Hunderte CHP-Mitglieder verhaftet

Seither steht die säkular ausgerichtete CHP unter Druck. Bisher wurden Hunderte ihrer Mitglieder festgenommen und 17 ihrer Bürgermeister verhaftet. Die Regierung weist Kritik an dem Vorgehen zurück und nennt die Justiz im Land unabhängig. Internationale Organisationen und auch die EU-Kommission stellen dies allerdings infrage.

Der Politikwissenschaftler und Türkei-Experte Ismail Küpeli bezeichnet die Anklage gegen Imamoglu im ZDFheute-Interview als "eine politische Kampagne".

Es ist der Versuch, einen der beliebtesten und aussichtsreichsten Oppositionskandidaten durch solche Maßnahmen kaltzustellen.

Ismail Küpeli, Politikwissenschaftler

Demonstrierende Mneschen mit Plaketen und einigen Türkei-Flaggen

In Istanbul versammelten sich erneut hunderttausende Menschen, um für die Freilassung des abgesetzten Bürgermeisters Imamoglu zu demonstrieren.

29.03.2025 | 1:30 min

Experte: Erdogan will Rivalen "ausschalten"

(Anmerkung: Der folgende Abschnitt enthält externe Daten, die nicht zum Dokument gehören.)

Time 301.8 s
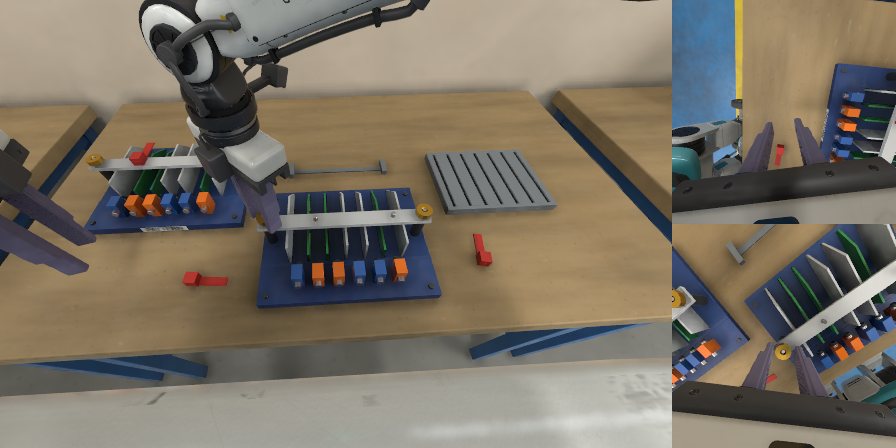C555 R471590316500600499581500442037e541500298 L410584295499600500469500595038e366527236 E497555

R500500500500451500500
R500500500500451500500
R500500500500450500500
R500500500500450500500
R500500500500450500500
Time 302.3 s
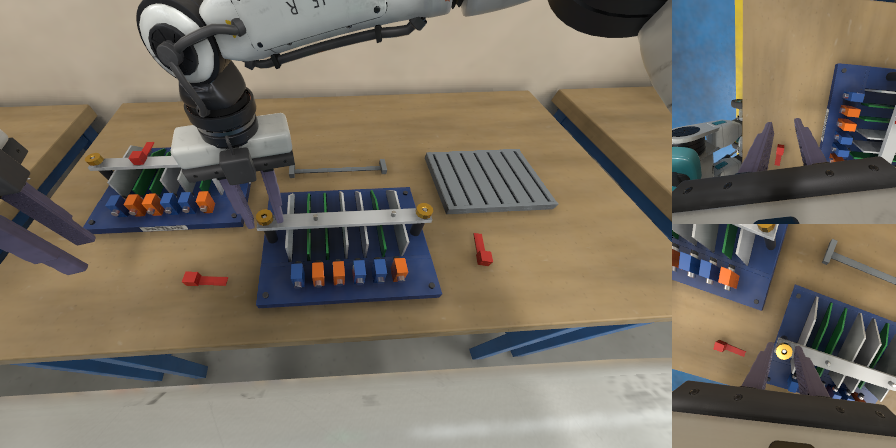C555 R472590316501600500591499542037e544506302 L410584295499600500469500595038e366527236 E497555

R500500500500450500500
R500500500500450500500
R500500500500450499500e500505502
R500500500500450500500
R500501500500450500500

Die Vorwürfe gegen den Oppositionspolitiker seien "weitgehend unbegründet". Während gegen viele Bürgermeister der Regierungspartei AKP trotz Korruptionsaffären nicht vorgegangen werde, "sehen wir in solchen Fällen keine Anklagen und keine Prozesse". Das zeige, so Küpeli weiter, "dass es sich hier eindeutig um eine politische Maßnahme handelt, um einen Oppositionspolitiker auszuschalten".

Nach Einschätzung des Politikwissenschaftlers reiht sich das Verfahren "in das insgesamt repressive Vorgehen der Regierung gegen die CHP" ein. In den vergangenen Monaten habe sich dieses Vorgehen weiter verschärft. Küpeli spricht von einem "Versuch Erdogans, sich mit illegitimen Mitteln an der Macht zu halten und den demokratischen Wettbewerb auszuschließen".

"CHP gerät immer stärker ins Visier"

Seit vielen Jahren versucht die Regierung, die Opposition durch Gerichtsprozesse, Anklagen und polizeiliche Maßnahmen zu schwächen.

Ismail Küpeli, Türkei-Experte

"Zunächst war die linke HDP betroffen, inzwischen gerät auch die CHP immer stärker ins Visier.“ Ziel sei es letztlich, "die Herrschaft Erdogans durch undemokratische Mittel wie den Missbrauch der Justiz abzusichern", so Küpeli.

heute journal - der Podcast mit Helene Reiner und Christian Sievers

Seit der Verhaftung des Istanbuler Oberbürgermeisters Ekrem İmamoğlu protestieren die Menschen in der Türkei. In dieser Folge geht es um die Wut einer ganzen Generation.

28.03.2025 | 39:34 min

Vorgehen gegen Imamoglu löste große Proteste aus

Das Vorgehen gegen den populären Politiker hatte die größten Proteste seit mehr als zehn Jahren in der Türkei ausgelöst. Imamoglu selbst bestreitet die Vorwürfe. Kritiker sehen das Vorgehen als gezielten Versuch der Regierung, die stärkste Oppositionspartei im Land auszuschalten.

Die Partei CHP war 2024 überraschend als landesweit stärkste Kraft aus den Kommunalwahlen hervorgegangen - was viele als mögliche Vorstufe zu einer Ablösung der AKP-Regierung von Präsident Erdogan deuteten.